The user can provide a common mu for all samples or sample-specific mu, and a common phi. Setting phi equal to zero is equivalent to using the Poisson model. If mu is missing, then mu is estimated from y. If phi is missing, then mu and phi are estimated from y. The offset is only taken into account for estimating mu or phi. By default the offset is rep(1,n).

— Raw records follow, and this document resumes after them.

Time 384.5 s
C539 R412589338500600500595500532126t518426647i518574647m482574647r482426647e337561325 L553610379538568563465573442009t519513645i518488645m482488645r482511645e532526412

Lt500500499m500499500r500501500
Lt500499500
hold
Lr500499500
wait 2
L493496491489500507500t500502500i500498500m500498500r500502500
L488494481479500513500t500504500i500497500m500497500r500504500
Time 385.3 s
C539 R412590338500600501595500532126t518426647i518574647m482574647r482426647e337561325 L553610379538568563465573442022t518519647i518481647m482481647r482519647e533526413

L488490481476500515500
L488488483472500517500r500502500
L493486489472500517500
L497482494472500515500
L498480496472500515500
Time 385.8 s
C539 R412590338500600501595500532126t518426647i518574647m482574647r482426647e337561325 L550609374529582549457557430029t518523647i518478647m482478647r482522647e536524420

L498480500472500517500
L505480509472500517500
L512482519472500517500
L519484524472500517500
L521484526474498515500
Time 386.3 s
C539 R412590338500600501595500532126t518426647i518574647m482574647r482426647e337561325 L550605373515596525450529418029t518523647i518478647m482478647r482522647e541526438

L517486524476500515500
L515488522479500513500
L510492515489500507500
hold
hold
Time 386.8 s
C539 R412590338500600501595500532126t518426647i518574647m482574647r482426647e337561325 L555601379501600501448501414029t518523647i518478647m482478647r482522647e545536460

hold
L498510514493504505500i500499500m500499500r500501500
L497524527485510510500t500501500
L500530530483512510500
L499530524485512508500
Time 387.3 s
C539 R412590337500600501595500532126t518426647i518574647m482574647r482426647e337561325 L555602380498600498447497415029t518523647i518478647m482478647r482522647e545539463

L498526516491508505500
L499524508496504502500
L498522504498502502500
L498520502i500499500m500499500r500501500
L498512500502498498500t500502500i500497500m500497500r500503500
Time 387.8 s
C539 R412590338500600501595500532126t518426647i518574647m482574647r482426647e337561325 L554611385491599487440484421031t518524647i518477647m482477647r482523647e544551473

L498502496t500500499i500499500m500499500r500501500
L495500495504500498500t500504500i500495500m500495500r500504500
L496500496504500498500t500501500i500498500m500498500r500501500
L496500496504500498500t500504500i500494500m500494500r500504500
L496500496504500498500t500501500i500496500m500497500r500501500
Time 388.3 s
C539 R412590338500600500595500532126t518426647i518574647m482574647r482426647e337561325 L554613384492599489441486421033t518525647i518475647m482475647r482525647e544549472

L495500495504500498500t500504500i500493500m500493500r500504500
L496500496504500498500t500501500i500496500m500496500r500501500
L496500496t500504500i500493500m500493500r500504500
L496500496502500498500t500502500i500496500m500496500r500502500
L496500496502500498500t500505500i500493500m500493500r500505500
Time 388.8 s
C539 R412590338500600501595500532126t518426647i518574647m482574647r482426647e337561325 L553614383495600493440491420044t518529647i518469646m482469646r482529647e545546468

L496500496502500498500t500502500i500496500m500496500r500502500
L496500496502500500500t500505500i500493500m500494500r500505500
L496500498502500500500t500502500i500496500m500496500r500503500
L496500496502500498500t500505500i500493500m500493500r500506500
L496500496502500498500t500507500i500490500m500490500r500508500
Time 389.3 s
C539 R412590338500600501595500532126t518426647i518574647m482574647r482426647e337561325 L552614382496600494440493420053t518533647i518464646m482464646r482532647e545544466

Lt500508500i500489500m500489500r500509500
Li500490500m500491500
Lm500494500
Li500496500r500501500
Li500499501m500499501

The user can provide the confounding variable group. Note that each level of group must appear at least twice in order to allow stratified permutations.

Efficient alternatives to classical permutation (kind=1) are the method of control variates (kind=0) and permutation in chunks (0 < kind < 1) details.

Value

The function returns a dataframe, with the p-value in the first column, and the test statistic in the second column.

References

A Rauschenberger, MA Jonker, MA van de Wiel, and RX Menezes (2016). "Testing for association between RNA-Seq and high-dimensional data", BMC Bioinformatics. 17:118. html pdf (open access)

RX Menezes, L Mohammadi, JJ Goeman, and JM Boer (2016). "Analysing multiple types of molecular profiles simultaneously: connecting the needles in the haystack", BMC Bioinformatics. 17:77. html pdf (open access)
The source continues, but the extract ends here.